Recommended model and runtime
Recommended v1 runtime: small local Python HTTP/CLI service backed by the existing OpenVINO NPU embeddings service on 127.0.0.1:18817.
Recommended v1 model shape:
- Primary signal:
bge-base-en-v1.5-int8-ovembeddings from the live embeddings service. - Classifier layer: inspectable deterministic rules plus cosine similarity against curated synthetic/prototype utterances.
- Model label:
bge-base-en-v1.5-int8-ov/prototype-router-v0. - Device proof: request-level
npu_busy_delta_usfrom:18817plus direct sysfs before/after reads from/sys/class/accel/accel0/device/npu_busy_time_us.
Why this is preferred for the dry run:
- It reuses the already-live NPU embeddings path rather than adding a second model conversion/runtime dependency before contract validation.
- Rules and prototypes are transparent enough for safety-sensitive routing hints; a reviewer can inspect why a message was labeled.
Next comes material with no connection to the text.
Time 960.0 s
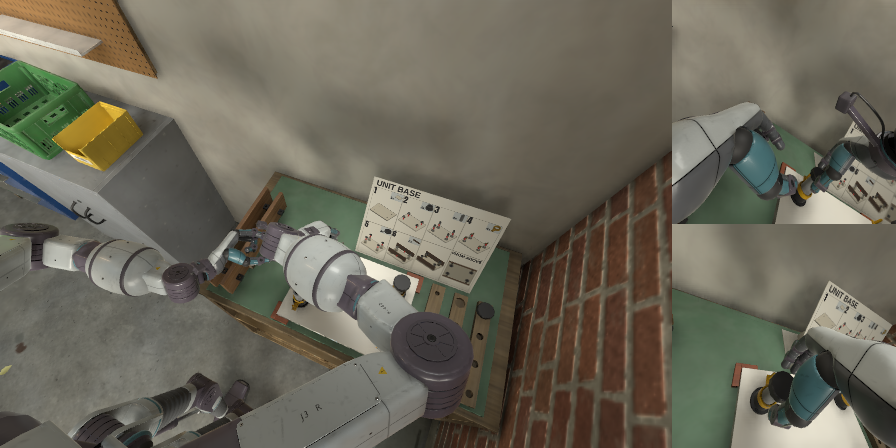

- It avoids fine-tuning or training on private Atlas/Hermes transcripts.
- It keeps the service small, localhost-only, and easy to start/stop during smoke tests.
- It produces NPU activity through the embeddings path while making clear that final decision logic remains advisory.
Defer a dedicated NPU sequence-classification model such as TinyBERT/MiniLM until the dry-run labels and thresholds have been evaluated against synthetic fixtures and explicitly-approved non-private examples. If pursued later, use OpenVINO Runtime/Optimum export with fixed input shapes suitable for NPU, and keep the rule layer for safety gates.
Non-goals and safety invariants
The service must not:
- Change Hermes/Atlas model routing, gateway routing, memory writes, tool-use permissions, or safety-confirmation behavior.
- Restart, stop, enable, or persist any live Atlas/Hermes/gateway/RAG service.
- Bind to anything broader than
127.0.0.1by default. - Mutate Chroma/vector collections, trigger reindexing, or write to RAG state.
- Process private document/image directories or private transcript dumps for smoke testing.
- Log raw prompts by default beyond normal foreground stderr during local review.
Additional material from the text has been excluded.